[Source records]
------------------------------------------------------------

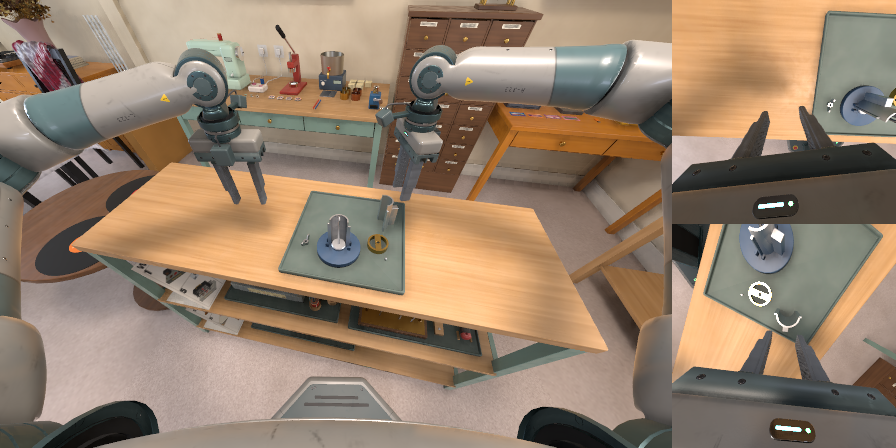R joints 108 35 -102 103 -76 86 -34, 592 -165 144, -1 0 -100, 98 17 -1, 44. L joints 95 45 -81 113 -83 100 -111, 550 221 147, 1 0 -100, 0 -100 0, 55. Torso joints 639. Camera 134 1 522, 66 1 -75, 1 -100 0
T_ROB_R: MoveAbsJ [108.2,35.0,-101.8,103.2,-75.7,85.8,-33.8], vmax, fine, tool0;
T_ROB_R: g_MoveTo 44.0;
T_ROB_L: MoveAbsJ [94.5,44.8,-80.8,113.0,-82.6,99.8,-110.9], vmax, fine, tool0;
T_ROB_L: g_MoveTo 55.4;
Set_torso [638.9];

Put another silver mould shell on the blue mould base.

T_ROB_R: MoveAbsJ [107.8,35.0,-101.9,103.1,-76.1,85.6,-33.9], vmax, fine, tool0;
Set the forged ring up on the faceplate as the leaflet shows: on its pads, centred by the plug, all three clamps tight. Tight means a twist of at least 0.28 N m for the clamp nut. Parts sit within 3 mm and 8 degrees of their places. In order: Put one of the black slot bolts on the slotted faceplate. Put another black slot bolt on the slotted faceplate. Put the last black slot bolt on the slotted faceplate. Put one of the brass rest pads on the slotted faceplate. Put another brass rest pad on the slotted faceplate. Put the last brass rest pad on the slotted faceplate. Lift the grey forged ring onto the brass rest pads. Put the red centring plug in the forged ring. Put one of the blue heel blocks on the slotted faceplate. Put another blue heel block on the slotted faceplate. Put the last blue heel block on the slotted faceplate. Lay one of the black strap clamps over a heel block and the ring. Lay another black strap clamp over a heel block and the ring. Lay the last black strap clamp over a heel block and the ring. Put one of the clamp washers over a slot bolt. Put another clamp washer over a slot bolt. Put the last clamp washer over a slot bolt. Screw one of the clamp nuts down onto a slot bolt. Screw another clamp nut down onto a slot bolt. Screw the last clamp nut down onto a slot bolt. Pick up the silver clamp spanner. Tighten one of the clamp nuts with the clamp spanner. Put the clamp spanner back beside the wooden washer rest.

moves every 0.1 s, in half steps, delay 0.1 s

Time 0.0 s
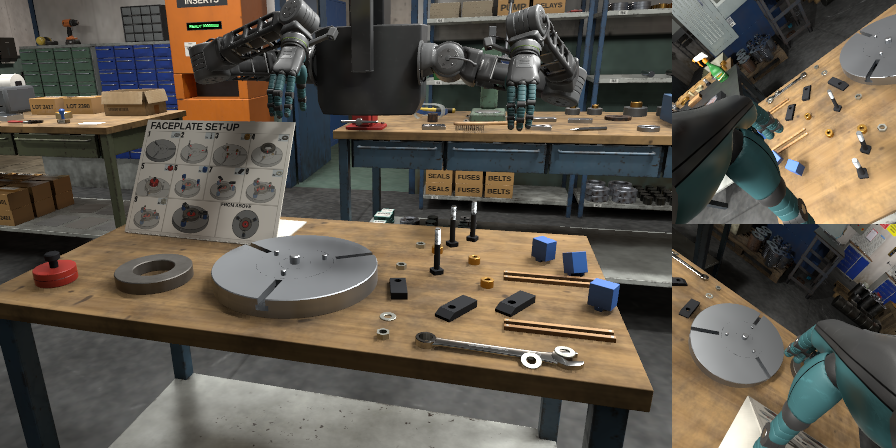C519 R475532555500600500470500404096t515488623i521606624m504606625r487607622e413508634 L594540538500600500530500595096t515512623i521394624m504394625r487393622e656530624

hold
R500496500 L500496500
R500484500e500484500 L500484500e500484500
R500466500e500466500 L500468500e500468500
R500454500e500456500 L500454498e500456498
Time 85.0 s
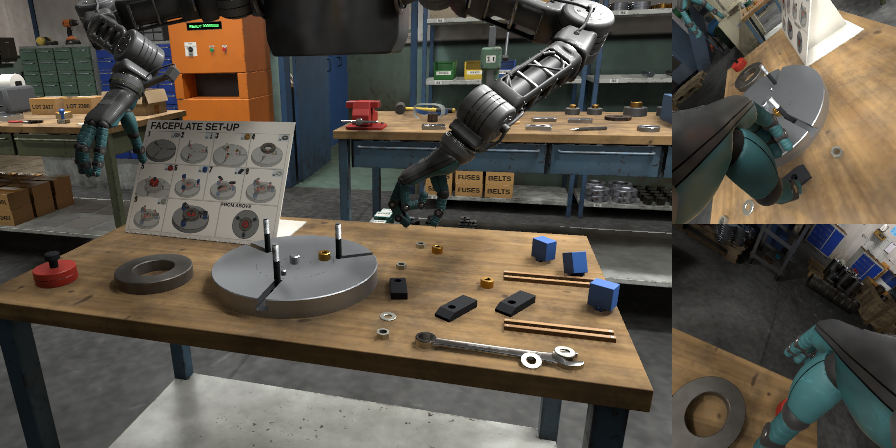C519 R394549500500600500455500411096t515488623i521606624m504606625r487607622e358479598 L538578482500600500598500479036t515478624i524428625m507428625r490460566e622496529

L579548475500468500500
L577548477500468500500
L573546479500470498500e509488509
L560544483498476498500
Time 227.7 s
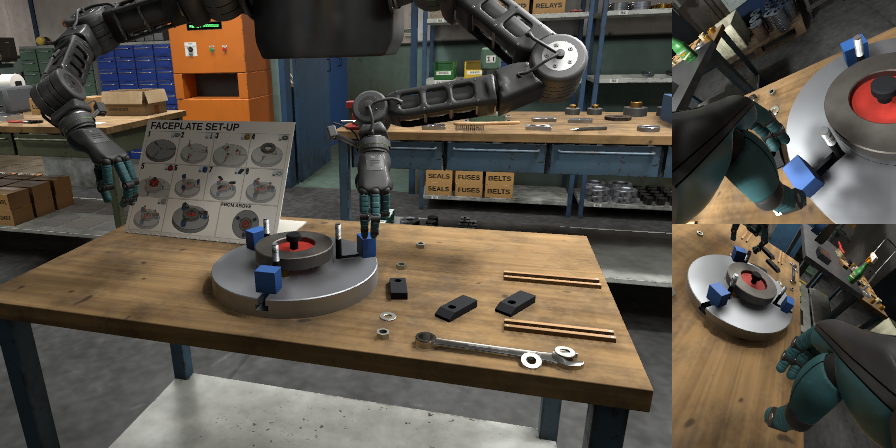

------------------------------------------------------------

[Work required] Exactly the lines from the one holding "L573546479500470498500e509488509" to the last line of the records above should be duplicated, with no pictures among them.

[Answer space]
L573546479500470498500e509488509
L560544483498476498500
Time 227.7 s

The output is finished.